Most Americans are worried these days about inflation, their life savings, crime, open borders and education. But for some, the issue of abortion looms large.
“Hysteria” is the only word that accurately describes what some champions of abortion are saying. Why the sky hasn’t fallen is a mystery. Here are some examples.
During a conference this fall, Vice President Kamala Harris opened her remarks at the Nate Holden Performing Arts Center in Los Angeles by noting “when I’m traveling around the country, one of the feelings that I hear most is fear. It’s fear.” She later said, “there’s a lot of fear.”
The fear she was talking about was not the fear of being killed, raped or mugged. Nor was it the fear of families not being able to pay their bills. It was the fear that in some places elected officials have placed restrictions on abortion.
Around the same time, President Biden held a political rally on abortion saying, “Patients are being denied prescriptions that they’ve been taking for years for conditions like rheumatoid arthritis and osteoporosis, you know, because pharmacies are concerned that those drugs could also be used to terminate a pregnancy so they’re not giving them their prescriptions.”
No evidence was given.
After the overturning of Roe v. Wade Alexandria Ocasio-Cortez said, “People will die because of this decision.”
She was not referring to children being killed by abortion but to some hypothetical case involving what she calls pregnant “menstruating people.”
A television ad launched by the Democratic Senatorial Campaign Committee quoted a doctor saying he thought the days of “back-alley abortions” were over. “Too often, women died. I thought those days were long behind us.”
Fact Check: According to the CDC, the number of women who died of an illegal abortion in 1972 (the year before Roe) was not some astronomical figure, as pro-abortion activists have alleged. The number was 39.
House Speaker Nancy Pelosi said that “MAGA” Republicans have “pledged to ban abortion in all 50 states and sentence doctors for 5 years in prison.” Similarly, Kamala Harris is on record saying their goal is to criminalize doctors and nurses “with up to five years in prison.”
This is patently untrue. The fact of the matter is that some pro-life Republicans have said that healthcare providers who intentionally allow a baby born alive as a result of a botched abortion could serve up to 5 years in prison if they failed to attend to the child. The issue is infanticide, not abortion, which apparently makes no difference to these women.
Rep. Eric Swalwell ran a TV ad showing cops with guns drawn showing up at a house handcuffing a woman in front of her screaming husband and children because she had an unlawful abortion.
This is simply not true. The only people who are being subjected to SWAT Teams showing up at their homes with guns drawn are pro-life activists.
Georgia gubernatorial candidate Stacey Abrams charged in August that her opponent, Gov. Brian Kemp, wants to “investigate and punish women for having miscarriages.” PolitiFact, hardly a right-wing source, said her accusation was completely false.

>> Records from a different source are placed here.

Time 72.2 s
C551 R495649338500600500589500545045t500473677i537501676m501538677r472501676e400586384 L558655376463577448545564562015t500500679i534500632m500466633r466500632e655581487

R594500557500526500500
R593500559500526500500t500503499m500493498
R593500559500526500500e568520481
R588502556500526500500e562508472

She lost to Kemp in the midterm elections.
One of the most demagogic attempts to drum up hysteria about abortion rights being lost was done by National Public Radio (NPR). In November, before the voters went to the polls, it aired an audio of a woman undergoing an abortion. It was a graphic depiction that recorded her crying and moaning with the sound of the suction abortion in the background. NPR is paid for by the taxpayers.
Does the hysteria work? With some it does. Those who are already strong abortion-rights advocates are the most likely to go into orbit. Alarmists know this, which is why they make incendiary statements and concoct morbid audios of an abortion.

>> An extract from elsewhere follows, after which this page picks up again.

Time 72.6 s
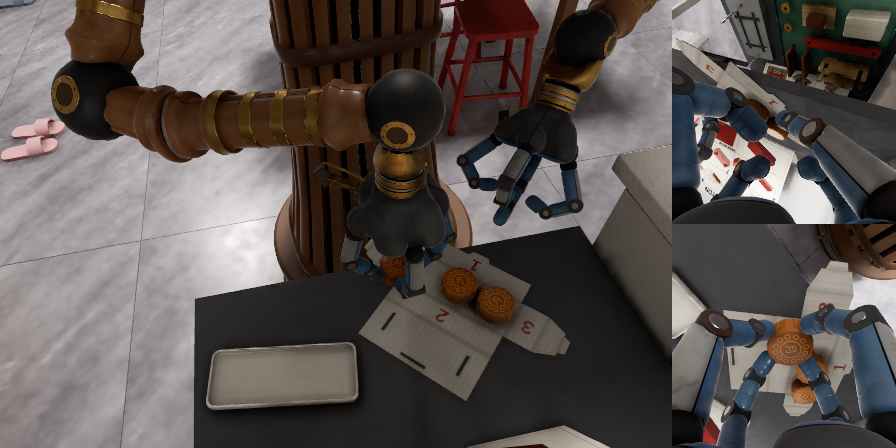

The midterm elections did not go well for the pro-life side, perhaps because these fever pitches proved attractive. All five states which had abortion on the ballot chose to side with the pro-abortion camp.

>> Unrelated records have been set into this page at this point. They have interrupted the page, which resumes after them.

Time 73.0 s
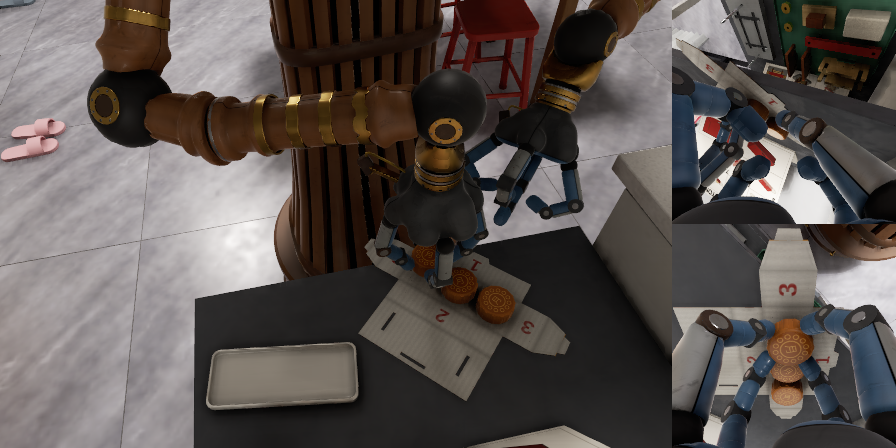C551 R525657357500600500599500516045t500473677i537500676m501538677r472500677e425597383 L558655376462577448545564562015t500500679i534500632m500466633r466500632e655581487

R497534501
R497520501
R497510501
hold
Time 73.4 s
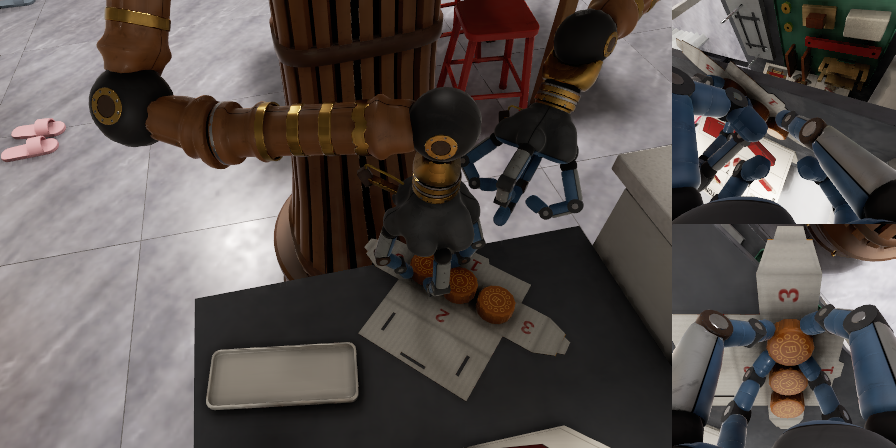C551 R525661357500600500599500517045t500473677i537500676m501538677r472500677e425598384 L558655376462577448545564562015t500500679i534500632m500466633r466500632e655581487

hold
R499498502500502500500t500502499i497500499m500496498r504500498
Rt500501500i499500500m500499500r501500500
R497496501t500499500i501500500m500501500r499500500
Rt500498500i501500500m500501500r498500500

It must be acknowledged the pro-life initiatives which sought to ban abortion in virtually every instance proved to be too extreme. Most Americans are against abortion for any reason, and at any time of gestation, but they are also against proposals that don’t leave the door open in some extreme cases.
Pro-life Americans did have something to brag about with the defeat of Rep. Sean Patrick Maloney from the Hudson Valley area of New York. As the head of the Democratic Congressional Campaign Committee, the campaign arm of the Party, he was one of the most vocal supporters of abortion-on-demand anywhere in the nation. He lost to Republican Michael Lawler, shocking most analysts.
Science and ethics are on the pro-life side, so there is reason for optimism. But it is not easy to combat hysteria. It is a sign of desperation that so many prominent pro-abortion politicians are distorting, and indeed lying, about abortion, just to get votes. Their tactics are reflective of their ethics, or lack thereof.